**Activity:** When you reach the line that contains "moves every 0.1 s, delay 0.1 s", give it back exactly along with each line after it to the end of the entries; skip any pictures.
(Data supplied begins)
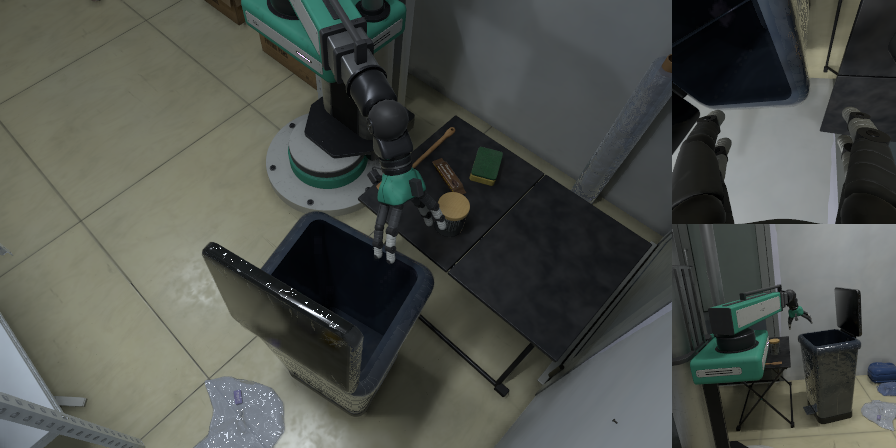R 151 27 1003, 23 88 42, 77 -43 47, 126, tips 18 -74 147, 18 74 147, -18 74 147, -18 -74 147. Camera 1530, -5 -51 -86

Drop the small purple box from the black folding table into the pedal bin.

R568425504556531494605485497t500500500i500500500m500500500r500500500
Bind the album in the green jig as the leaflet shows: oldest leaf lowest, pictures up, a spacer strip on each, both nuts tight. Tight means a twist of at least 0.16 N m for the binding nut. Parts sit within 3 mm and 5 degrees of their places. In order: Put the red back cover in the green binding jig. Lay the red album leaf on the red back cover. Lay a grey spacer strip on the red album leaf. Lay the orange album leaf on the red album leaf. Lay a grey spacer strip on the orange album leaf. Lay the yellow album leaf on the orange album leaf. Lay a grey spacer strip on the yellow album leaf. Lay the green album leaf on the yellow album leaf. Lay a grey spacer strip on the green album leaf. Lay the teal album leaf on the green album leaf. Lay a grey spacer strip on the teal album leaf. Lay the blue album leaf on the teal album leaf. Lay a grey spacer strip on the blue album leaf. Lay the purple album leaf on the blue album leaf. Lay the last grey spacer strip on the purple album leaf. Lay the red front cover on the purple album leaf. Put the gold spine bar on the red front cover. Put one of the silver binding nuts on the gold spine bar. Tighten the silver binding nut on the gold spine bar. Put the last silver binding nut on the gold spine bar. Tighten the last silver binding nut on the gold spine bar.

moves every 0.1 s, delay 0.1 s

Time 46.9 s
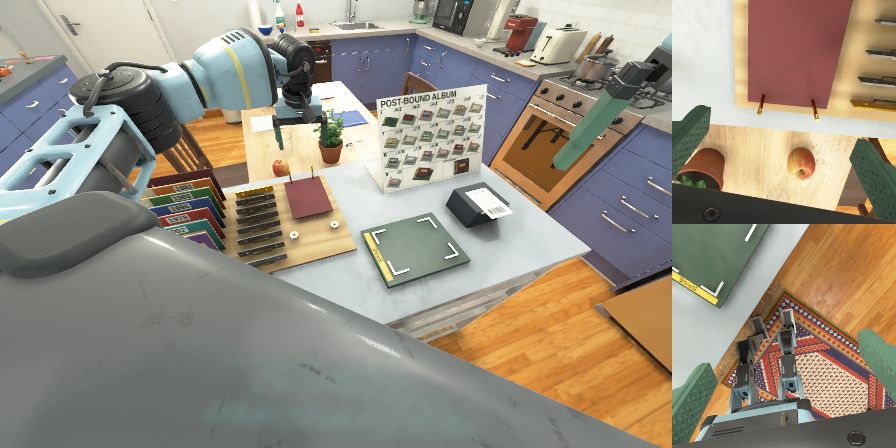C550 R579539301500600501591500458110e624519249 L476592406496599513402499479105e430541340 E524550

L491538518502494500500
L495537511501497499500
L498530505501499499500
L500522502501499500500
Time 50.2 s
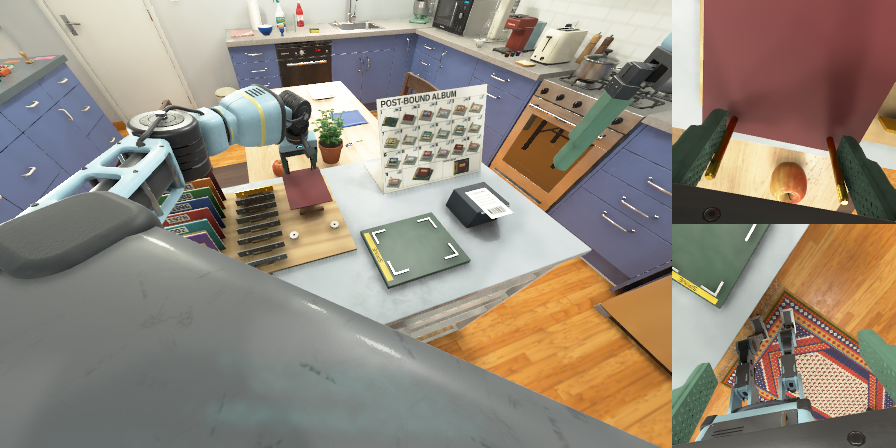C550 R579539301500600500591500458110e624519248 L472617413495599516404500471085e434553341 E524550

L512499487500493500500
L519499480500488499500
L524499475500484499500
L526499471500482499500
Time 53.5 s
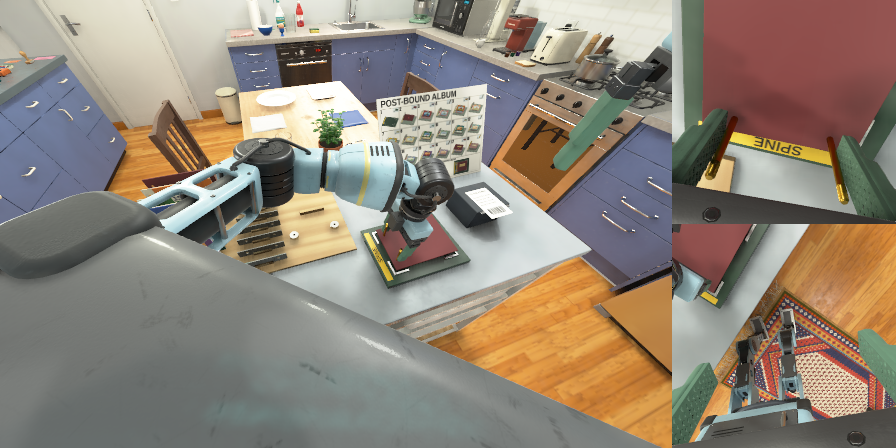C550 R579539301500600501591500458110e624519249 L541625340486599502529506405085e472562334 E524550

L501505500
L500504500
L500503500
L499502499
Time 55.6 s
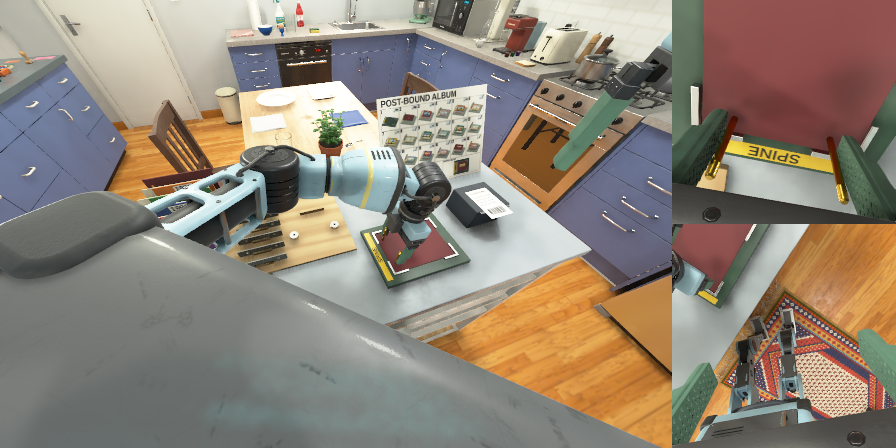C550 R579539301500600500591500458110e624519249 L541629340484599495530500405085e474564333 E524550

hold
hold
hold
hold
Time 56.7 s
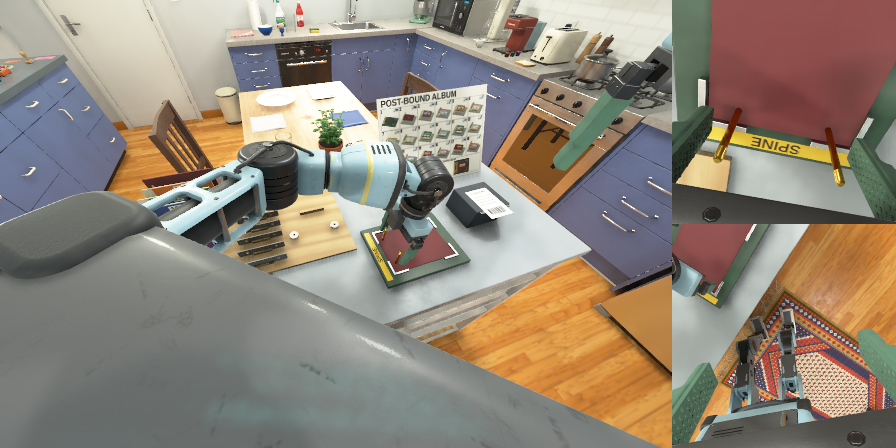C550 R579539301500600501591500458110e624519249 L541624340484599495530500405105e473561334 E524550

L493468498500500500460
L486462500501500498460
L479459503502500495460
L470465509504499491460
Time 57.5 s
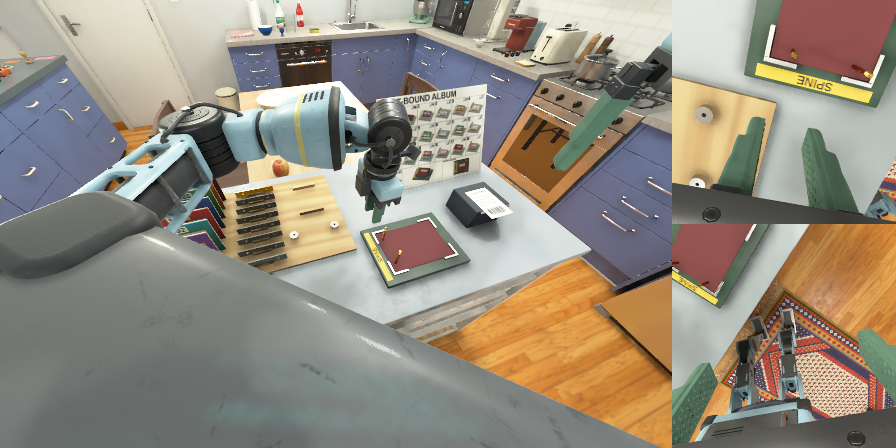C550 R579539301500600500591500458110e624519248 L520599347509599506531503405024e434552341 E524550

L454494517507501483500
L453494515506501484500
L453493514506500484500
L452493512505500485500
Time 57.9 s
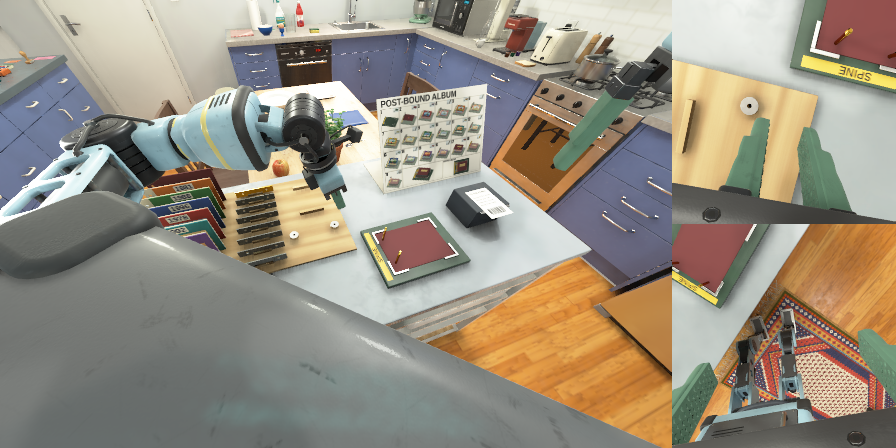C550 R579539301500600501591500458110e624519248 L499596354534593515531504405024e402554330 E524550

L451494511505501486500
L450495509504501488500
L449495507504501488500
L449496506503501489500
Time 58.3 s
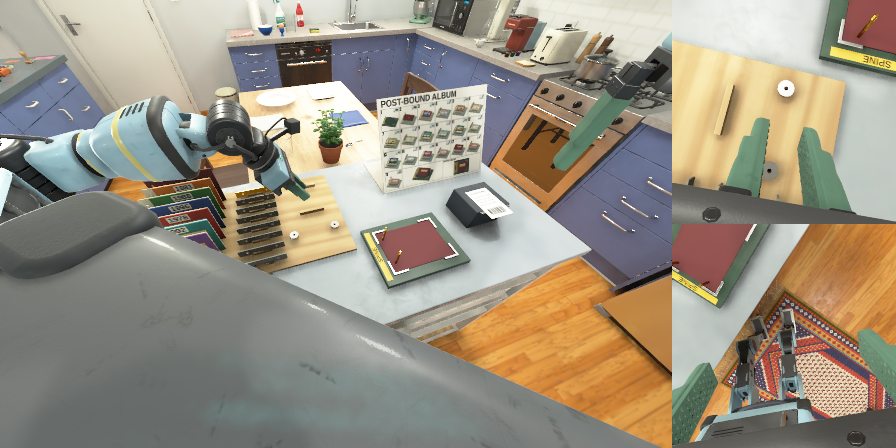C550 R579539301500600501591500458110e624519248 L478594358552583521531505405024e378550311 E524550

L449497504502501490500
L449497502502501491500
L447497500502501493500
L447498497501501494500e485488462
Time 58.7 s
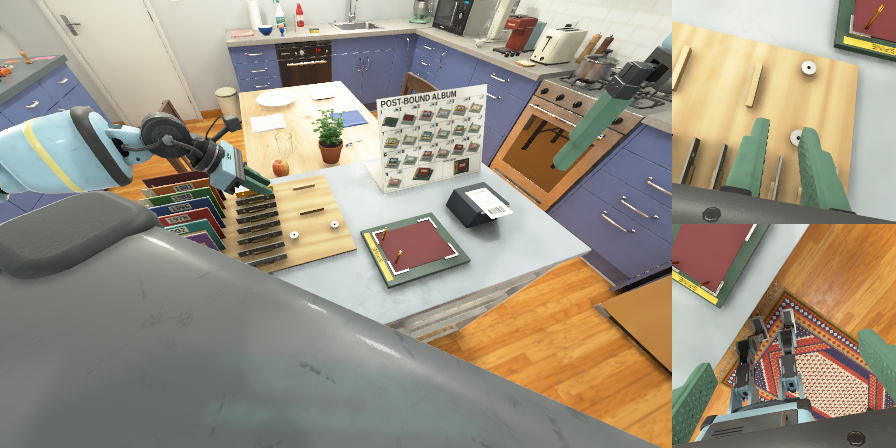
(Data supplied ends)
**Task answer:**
moves every 0.1 s, delay 0.1 s

Time 46.9 s
C550 R579539301500600501591500458110e624519249 L476592406496599513402499479105e430541340 E524550

L491538518502494500500
L495537511501497499500
L498530505501499499500
L500522502501499500500
Time 50.2 s
C550 R579539301500600500591500458110e624519248 L472617413495599516404500471085e434553341 E524550

L512499487500493500500
L519499480500488499500
L524499475500484499500
L526499471500482499500
Time 53.5 s
C550 R579539301500600501591500458110e624519249 L541625340486599502529506405085e472562334 E524550

L501505500
L500504500
L500503500
L499502499
Time 55.6 s
C550 R579539301500600500591500458110e624519249 L541629340484599495530500405085e474564333 E524550

hold
hold
hold
hold
Time 56.7 s
C550 R579539301500600501591500458110e624519249 L541624340484599495530500405105e473561334 E524550

L493468498500500500460
L486462500501500498460
L479459503502500495460
L470465509504499491460
Time 57.5 s
C550 R579539301500600500591500458110e624519248 L520599347509599506531503405024e434552341 E524550

L454494517507501483500
L453494515506501484500
L453493514506500484500
L452493512505500485500
Time 57.9 s
C550 R579539301500600501591500458110e624519248 L499596354534593515531504405024e402554330 E524550

L451494511505501486500
L450495509504501488500
L449495507504501488500
L449496506503501489500
Time 58.3 s
C550 R579539301500600501591500458110e624519248 L478594358552583521531505405024e378550311 E524550

L449497504502501490500
L449497502502501491500
L447497500502501493500
L447498497501501494500e485488462
Time 58.7 s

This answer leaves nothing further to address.